Robust anomaly detection and backdoor attack detection via differential privacy

Authors: Min Du, Ruoxi Jia, Dawn Song

ICLR 2020 | Conference PDF | Archive PDF | Plain Text | LLM Run Details

Reproducibility Variable Result LLM Response
Research Type Experimental We first present a theoretical analysis on how differential privacy helps with the detection, and then conduct extensive experiments to validate the effectiveness of differential privacy in improving outlier detection, novelty detection, and backdoor attack detection.
Researcher Affiliation Academia Min Du, Ruoxi Jia, Dawn Song University of California, Berkeley {min.du,ruoxijia,dawnsong}@berkeley.edu
Pseudocode No The paper does not contain structured pseudocode or algorithm blocks.
Open Source Code No The paper does not provide concrete access to source code for the methodology described.
Open Datasets Yes We utilize MNIST dataset composed by handwritten digits 0-9, and not MNIST dataset (Kaggle [2017]), which contains letters A-J with different fonts. ...The Hadoop file system (HDFS) log dataset (Wei Xu [2009]) is generated through running Hadoop map-reduce jobs for 48 hours on 203 Amazon EC2 nodes.
Dataset Splits Yes The original MNIST data contain 60,000 training images, and 10,000 test images, which we refer to as MNIST-train and MNIST-test respectively. ...each training dataset is constructed with a particular outlier ratio ro, such that the resulted dataset MNIST-OD-train(ro) contains 60,000 images in total, where a percentage of 1-ro are from MNIST-train, and ro are from not MNIST-train. ...As in Deep Log, our training dataset contains 4,855 normal block sessions, while the test dataset includes 553,366 normal sessions and 16,838 abnormal sessions.
Hardware Specification Yes In our experience utilizing NVIDIA Tesla V100 SXM2 GPU cards, the training time for each epoch could be up to 80 times longer.

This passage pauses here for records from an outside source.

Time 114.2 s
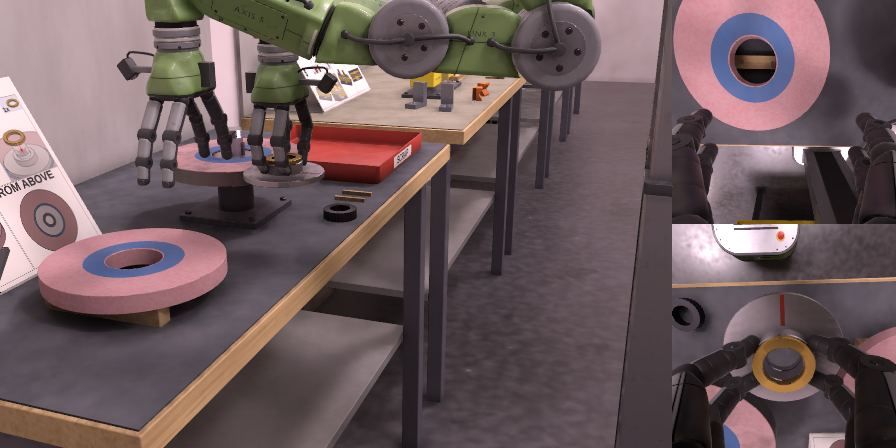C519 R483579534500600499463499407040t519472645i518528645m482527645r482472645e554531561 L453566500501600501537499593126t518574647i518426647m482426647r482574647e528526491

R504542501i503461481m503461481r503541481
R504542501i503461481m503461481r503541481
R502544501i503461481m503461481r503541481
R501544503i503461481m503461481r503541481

Software Dependencies No The paper mentions software like 'scikit-learn' and refers to prior work for differential privacy (Abadi et al. [2016]), but it does not specify exact version numbers for these software dependencies to ensure reproducibility.

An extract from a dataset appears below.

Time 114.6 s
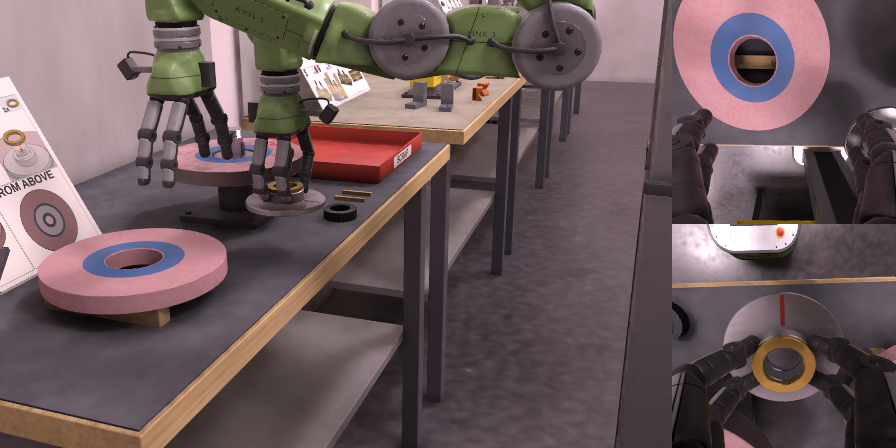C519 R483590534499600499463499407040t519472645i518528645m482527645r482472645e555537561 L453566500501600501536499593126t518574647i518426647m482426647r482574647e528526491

Experiment Setup Yes For autoencoders, the encoder network contains 3 convolutional layers with max pooling, while the decoder network contains 3 corresponding upsampling layers. For differential privacy, we use a clipping bound C = 1 and δ = 10^-5, and vary the noise scale σ as in (Abadi et al. [2016]). All models are trained with a learning rate of 0.15, a mini-batch size of 200 and for a total of 60 epochs. ...The model related parameters are: 2 layers, 256 units per layer, 10 time steps, and a batch size of 256.